Anticipant cette stratégie, le 26 décembre 2008, conformément aux résolutions 1838 et 1851 du Conseil de sécurité des Nations unies, une force d'escorte navale comprenant les destroyers Haikou et Wuhan et le ravitailleur Weishanhu, quittait le port militaire de Sanya pour réaliser les premières missions d'escorte dans le golfe d'Aden et dans les eaux bordant les côtes somaliennes. C'était la première fois que la Chine envoyait des forces militaires à l'étranger pour sauvegarder les intérêts stratégiques de la nation, constituait une force maritime pour remplir des obligations humanitaires internationales à l'étranger, et protégeait une importante route maritime en haute mer.

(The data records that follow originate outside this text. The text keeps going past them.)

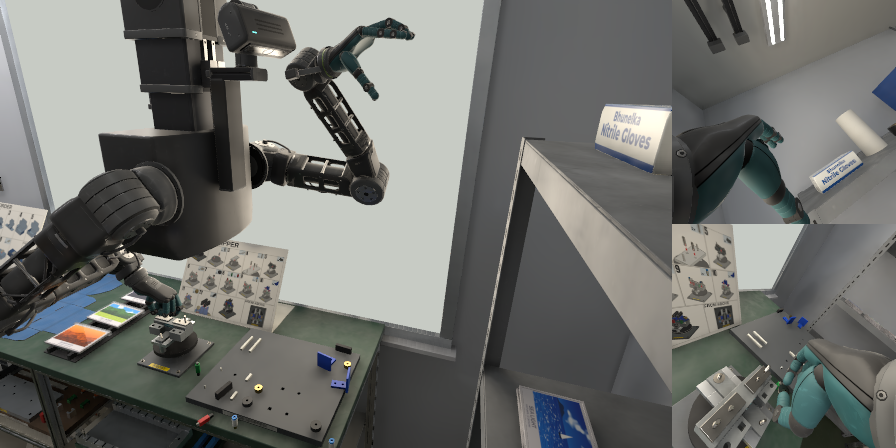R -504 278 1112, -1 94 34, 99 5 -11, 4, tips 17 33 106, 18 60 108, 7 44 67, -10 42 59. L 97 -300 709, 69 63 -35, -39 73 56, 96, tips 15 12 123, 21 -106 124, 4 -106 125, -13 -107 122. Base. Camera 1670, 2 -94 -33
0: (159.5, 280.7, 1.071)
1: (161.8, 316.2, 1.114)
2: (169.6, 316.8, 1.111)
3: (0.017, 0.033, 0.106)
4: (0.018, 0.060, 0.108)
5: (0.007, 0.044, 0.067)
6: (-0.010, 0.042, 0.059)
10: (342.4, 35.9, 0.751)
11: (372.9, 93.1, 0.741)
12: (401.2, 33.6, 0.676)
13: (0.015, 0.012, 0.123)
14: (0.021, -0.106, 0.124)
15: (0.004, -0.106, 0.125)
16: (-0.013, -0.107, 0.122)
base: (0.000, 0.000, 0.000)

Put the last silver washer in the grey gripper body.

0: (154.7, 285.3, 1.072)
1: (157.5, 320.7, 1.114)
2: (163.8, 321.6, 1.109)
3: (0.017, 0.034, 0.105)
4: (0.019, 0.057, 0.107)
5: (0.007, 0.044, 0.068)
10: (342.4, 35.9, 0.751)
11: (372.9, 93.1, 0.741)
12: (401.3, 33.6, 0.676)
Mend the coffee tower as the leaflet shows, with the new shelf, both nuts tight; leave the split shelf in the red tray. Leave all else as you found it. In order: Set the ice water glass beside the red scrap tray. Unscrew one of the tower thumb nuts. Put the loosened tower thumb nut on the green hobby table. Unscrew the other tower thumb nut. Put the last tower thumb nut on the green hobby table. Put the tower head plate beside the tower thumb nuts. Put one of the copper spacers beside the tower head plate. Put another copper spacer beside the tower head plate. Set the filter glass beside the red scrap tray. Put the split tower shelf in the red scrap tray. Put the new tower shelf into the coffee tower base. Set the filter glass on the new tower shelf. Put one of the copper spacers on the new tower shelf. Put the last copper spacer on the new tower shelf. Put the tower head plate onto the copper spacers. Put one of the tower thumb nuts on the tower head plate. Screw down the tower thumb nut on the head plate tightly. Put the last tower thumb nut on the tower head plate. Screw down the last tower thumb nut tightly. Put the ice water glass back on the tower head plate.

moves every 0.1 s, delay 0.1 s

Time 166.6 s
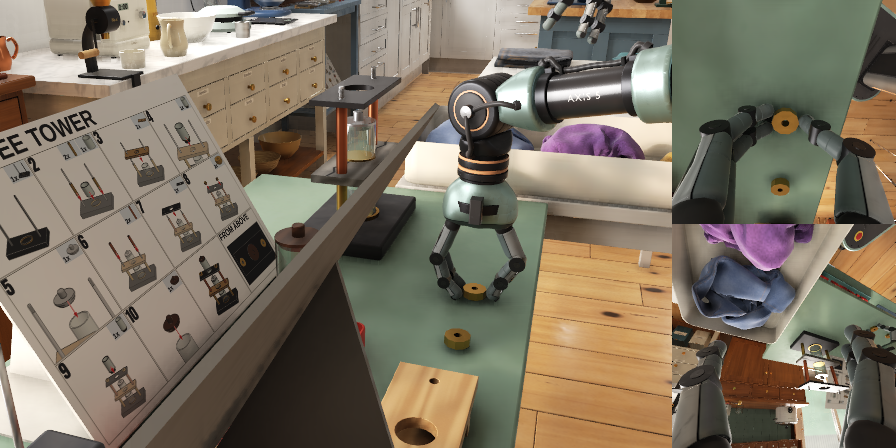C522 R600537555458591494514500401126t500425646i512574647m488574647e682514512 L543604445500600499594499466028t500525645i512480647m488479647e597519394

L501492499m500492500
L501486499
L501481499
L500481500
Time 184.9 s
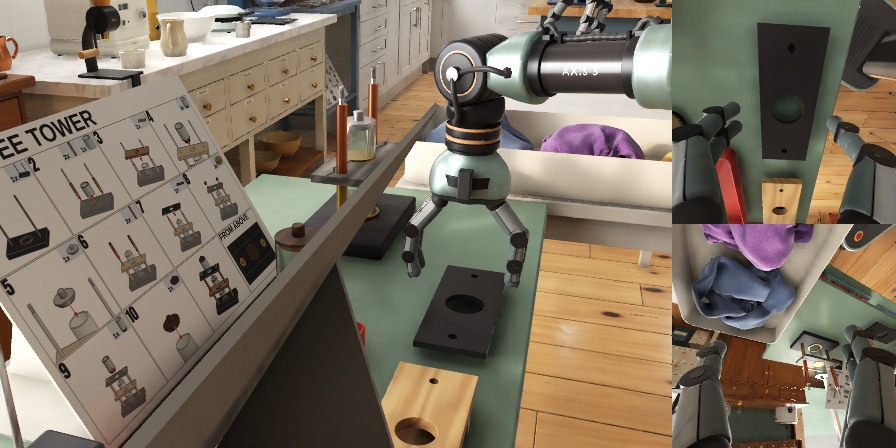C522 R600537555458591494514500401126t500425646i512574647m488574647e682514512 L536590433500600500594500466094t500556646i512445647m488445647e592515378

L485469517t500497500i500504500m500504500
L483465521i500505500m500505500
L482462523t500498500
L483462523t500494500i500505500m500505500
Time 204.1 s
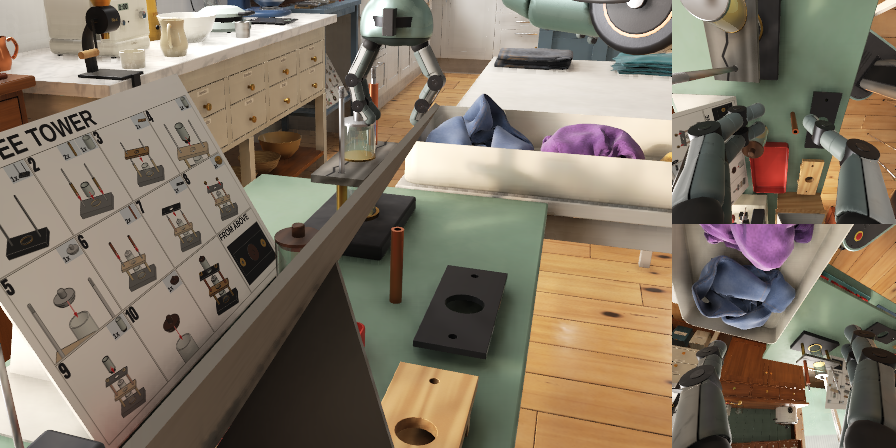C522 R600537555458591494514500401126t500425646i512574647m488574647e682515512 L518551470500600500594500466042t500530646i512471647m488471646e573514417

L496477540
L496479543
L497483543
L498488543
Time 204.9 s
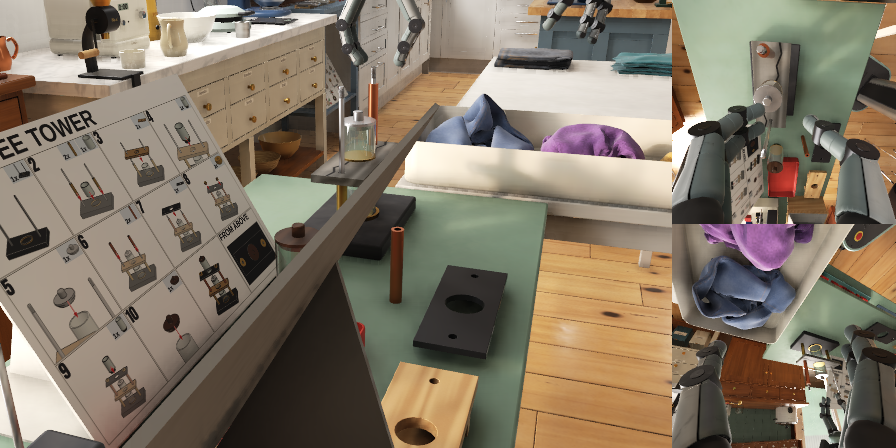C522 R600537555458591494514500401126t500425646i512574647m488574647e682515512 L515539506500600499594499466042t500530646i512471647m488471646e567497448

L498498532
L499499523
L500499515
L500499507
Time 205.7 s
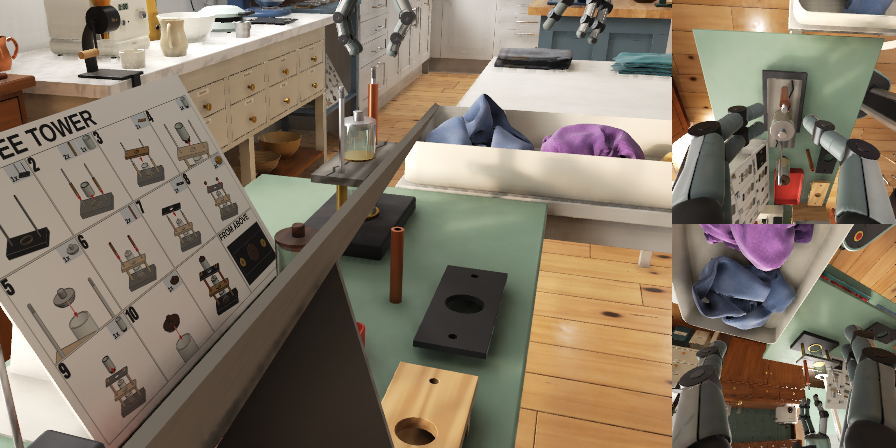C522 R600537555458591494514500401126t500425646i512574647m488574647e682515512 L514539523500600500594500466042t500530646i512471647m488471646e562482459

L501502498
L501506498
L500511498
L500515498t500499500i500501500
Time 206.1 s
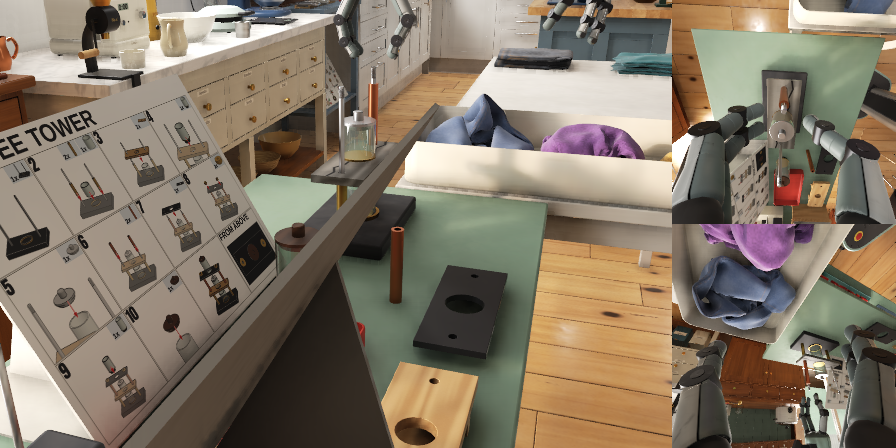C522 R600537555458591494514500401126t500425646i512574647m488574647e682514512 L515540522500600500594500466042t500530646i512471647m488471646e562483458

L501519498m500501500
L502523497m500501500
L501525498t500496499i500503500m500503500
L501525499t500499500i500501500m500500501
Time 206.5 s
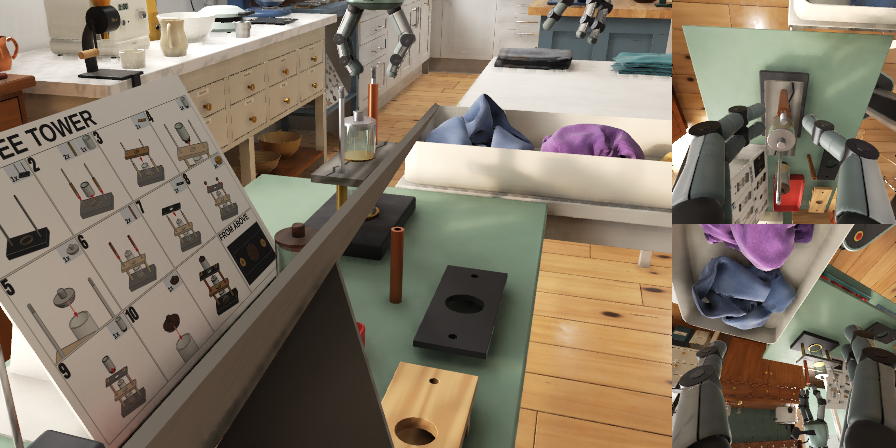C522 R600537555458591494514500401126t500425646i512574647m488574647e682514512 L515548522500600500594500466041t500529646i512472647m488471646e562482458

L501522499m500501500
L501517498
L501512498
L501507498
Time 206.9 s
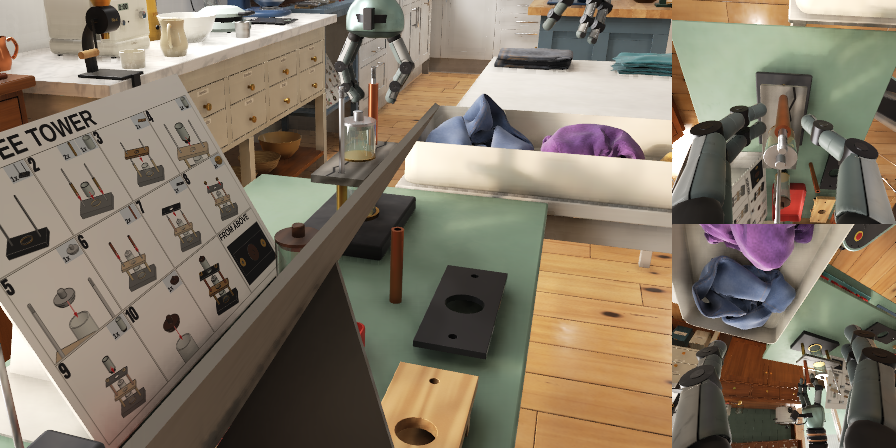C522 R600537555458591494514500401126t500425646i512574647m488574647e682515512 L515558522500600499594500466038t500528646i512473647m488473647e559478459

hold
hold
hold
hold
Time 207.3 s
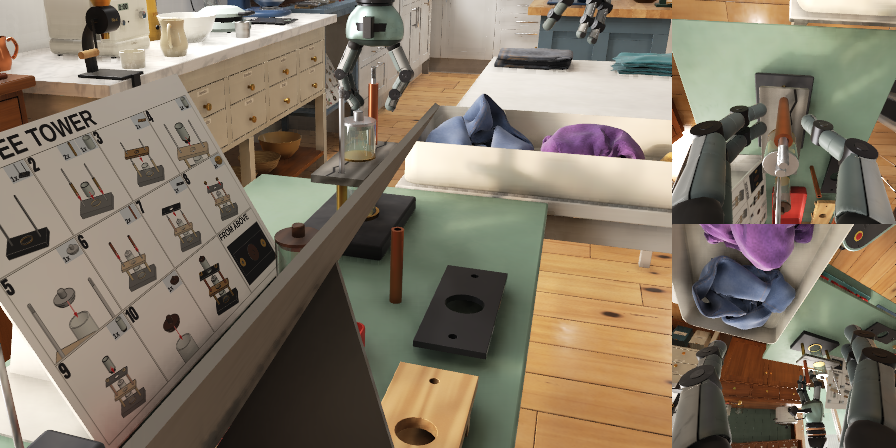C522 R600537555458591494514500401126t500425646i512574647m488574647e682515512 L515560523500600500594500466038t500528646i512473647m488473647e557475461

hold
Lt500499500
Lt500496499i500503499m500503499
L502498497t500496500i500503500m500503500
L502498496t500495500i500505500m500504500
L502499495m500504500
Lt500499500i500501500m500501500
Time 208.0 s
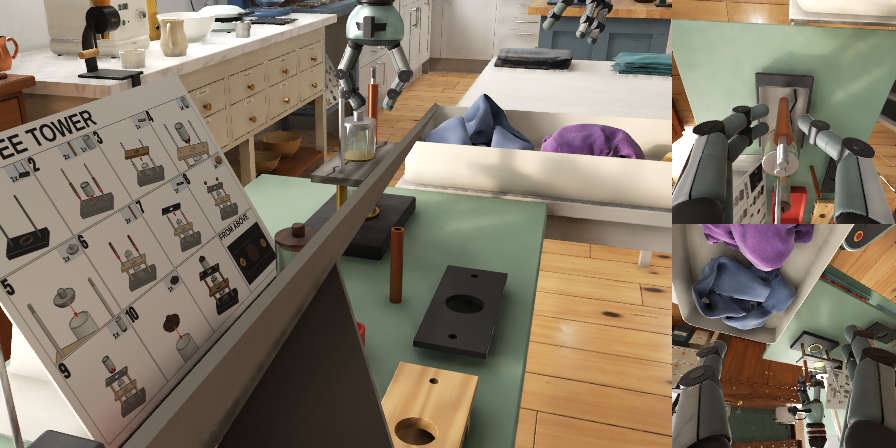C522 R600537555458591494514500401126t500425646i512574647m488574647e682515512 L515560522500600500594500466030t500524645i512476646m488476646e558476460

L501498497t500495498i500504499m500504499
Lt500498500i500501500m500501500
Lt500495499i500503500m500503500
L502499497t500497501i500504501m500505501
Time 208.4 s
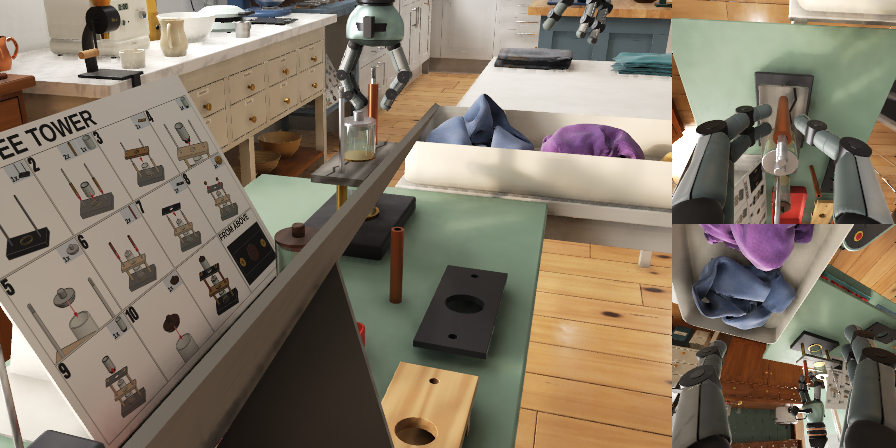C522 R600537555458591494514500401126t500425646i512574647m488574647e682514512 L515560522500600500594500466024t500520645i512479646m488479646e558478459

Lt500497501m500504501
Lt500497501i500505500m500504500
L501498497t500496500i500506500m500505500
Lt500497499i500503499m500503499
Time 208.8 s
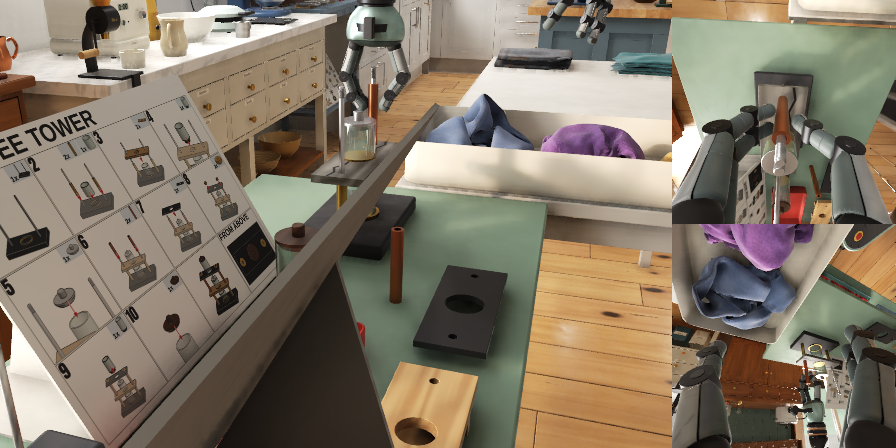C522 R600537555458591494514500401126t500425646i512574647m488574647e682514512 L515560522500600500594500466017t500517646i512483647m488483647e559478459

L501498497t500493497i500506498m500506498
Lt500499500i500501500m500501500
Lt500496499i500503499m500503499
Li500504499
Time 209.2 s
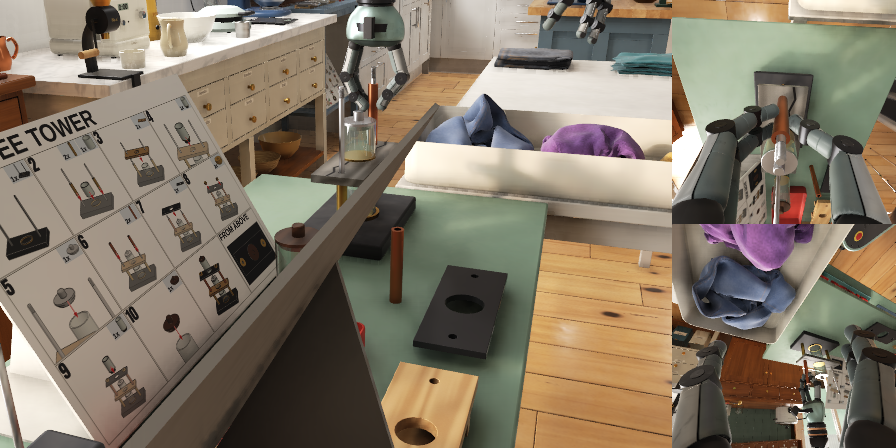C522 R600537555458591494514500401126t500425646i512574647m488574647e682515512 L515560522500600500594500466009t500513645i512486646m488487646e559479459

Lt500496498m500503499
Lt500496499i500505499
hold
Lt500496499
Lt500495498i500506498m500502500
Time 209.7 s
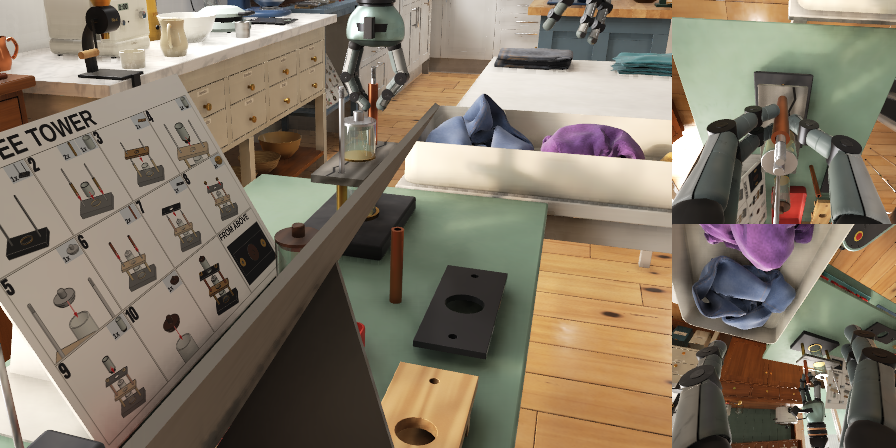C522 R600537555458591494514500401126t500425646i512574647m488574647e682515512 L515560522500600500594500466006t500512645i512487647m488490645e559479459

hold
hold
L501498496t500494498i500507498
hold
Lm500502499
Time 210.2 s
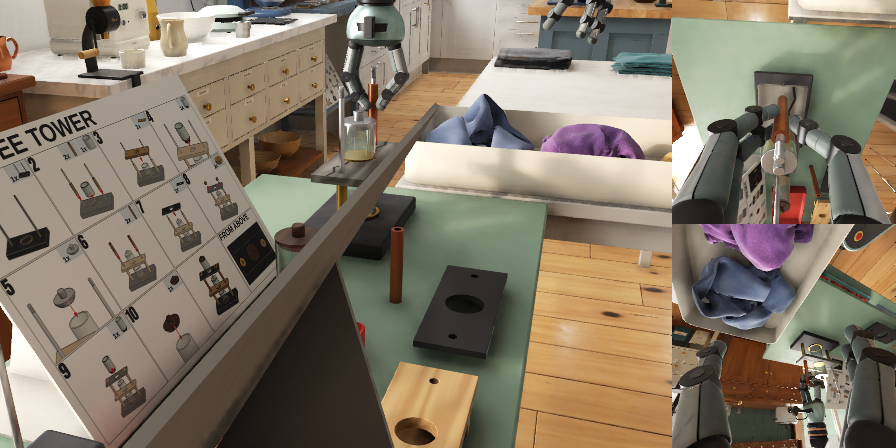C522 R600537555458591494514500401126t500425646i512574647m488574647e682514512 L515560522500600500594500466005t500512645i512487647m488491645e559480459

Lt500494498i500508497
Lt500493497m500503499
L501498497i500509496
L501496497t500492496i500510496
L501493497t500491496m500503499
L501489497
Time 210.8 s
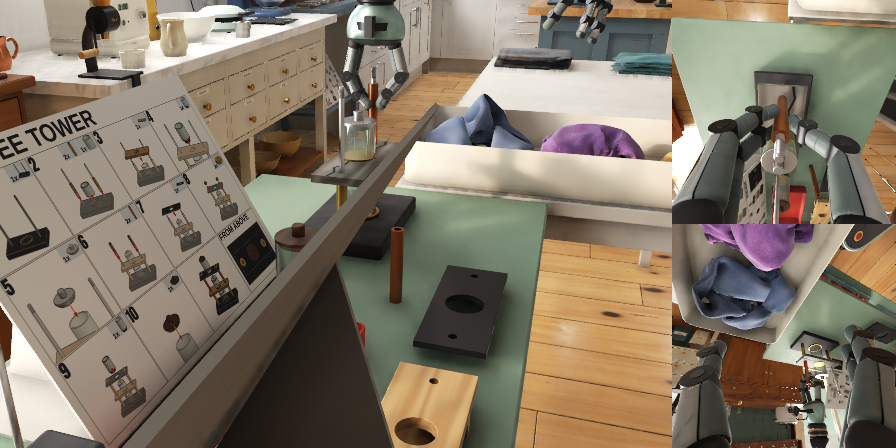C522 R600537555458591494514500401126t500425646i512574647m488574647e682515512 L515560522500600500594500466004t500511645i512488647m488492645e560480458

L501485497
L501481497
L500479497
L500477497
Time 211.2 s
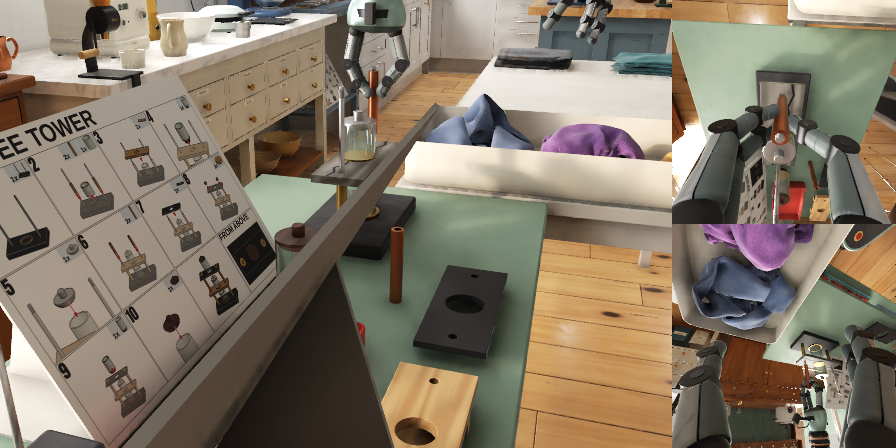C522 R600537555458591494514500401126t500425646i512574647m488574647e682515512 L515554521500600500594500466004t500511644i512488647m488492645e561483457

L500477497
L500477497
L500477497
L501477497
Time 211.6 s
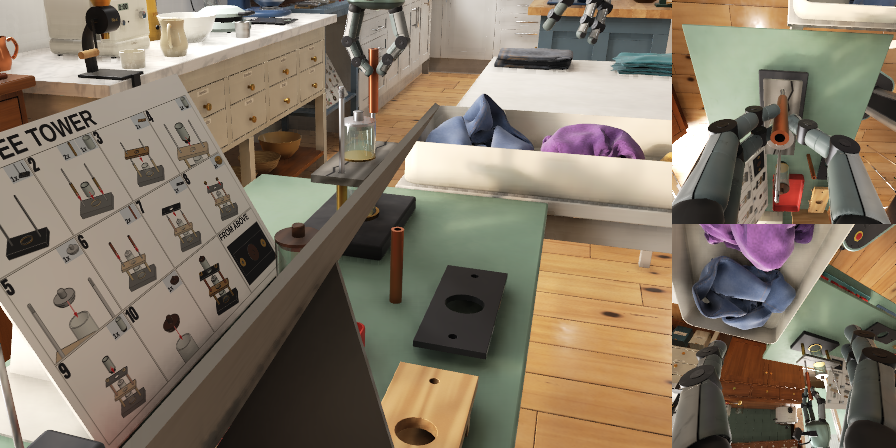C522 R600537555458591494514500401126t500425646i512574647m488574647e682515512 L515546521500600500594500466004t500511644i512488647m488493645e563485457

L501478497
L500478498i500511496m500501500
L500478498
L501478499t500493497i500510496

Depuis cette date, la marine chinoise déploie régulièrement des navires en océan Indien, la 48ème force d’escorte navale composée du destroyer Tangshan, de la frégate Daqing et du ravitailleur Taihu ayant quitté le port de Qingdao le 11 octobre 2025 pour faire route vers le golfe d’Aden et les côtes somaliennes. Peu d’informations filtrent sur ce groupe qui fréquente plus les côtes orientales de l’Afrique que celles de la péninsule arabique, alors que les forces navales chinoises préfèrent se concentrer autour de l’île de Taïwan pour une opération de surveillance et de contrôle du trafic maritime. Malgré les ambitions de dépasser l’U.S. Navy, le pavillon rouge aux étoiles jaunes ne concurrencera pas de sitôt la bannière étoilée sur les océans et mers de la planète.